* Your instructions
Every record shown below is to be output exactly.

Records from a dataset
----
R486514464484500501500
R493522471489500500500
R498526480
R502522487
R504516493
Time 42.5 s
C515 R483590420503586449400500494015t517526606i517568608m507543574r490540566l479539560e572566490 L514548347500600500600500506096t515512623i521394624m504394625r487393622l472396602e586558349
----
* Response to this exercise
R486514464484500501500
R493522471489500500500
R498526480
R502522487
R504516493
Time 42.5 s
C515 R483590420503586449400500494015t517526606i517568608m507543574r490540566l479539560e572566490 L514548347500600500600500506096t515512623i521394624m504394625r487393622l472396602e586558349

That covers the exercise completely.